En outre, et c'est le plus important, les Coréens ont fait une chose courante de nos jours: ils ont revendiqué le brevetage de ce processus. On aurait presque pu croire pour un moment que la Corée du Sud allait devenir une des puissances mondiales en matière de santé.

Nous savons maintenant que les chercheurs coréens ont inventé l'affaire de toutes pièces. L'enquête menée par un panel d'investigation de l'Université nationale de Séoul a conclu que les cellules souches «clonées» étaient en réalité créées par des fertilisations in vitro.

Cette fraude a étonné toute la communauté scientifique, particulièrement du fait que la déclaration des chercheurs coréens était si clairement fallacieuse.
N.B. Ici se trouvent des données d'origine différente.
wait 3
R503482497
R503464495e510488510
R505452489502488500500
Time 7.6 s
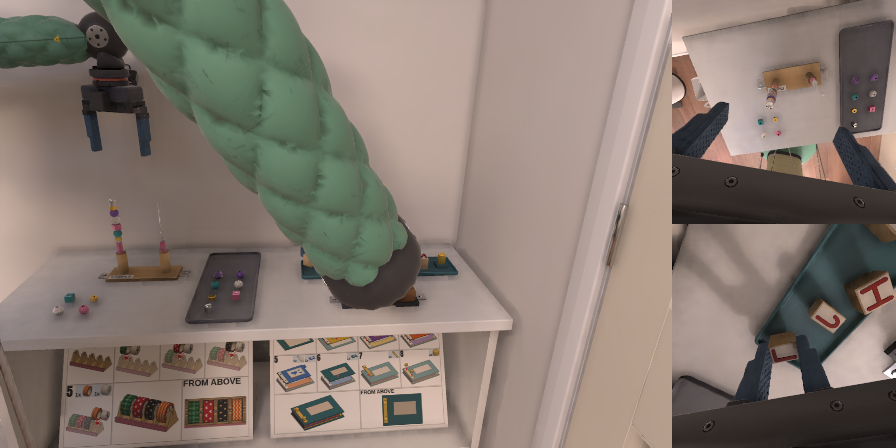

Pourquoi ont-ils alors mis leur carrière et leur réputation en péril?

La recherche médicale a toujours dû faire face à de nombreux défis, même quand la quête scientifique n'était qu'une question de découverte. Aujourd'hui, les défis se compliquent avec des enjeux de politique, de forces du marché et d'intérêts nationaux. Avec la recherche sur les cellules souches, des fortunes considérables dépendent du groupe qui en prendra la tête, où que soit situé son laboratoire.

Alors que la compétition s'échauffe, il faut s'attendre à des développements stupéfiants, et sans aucun doute à d'autres subterfuges en matière de relations publiques.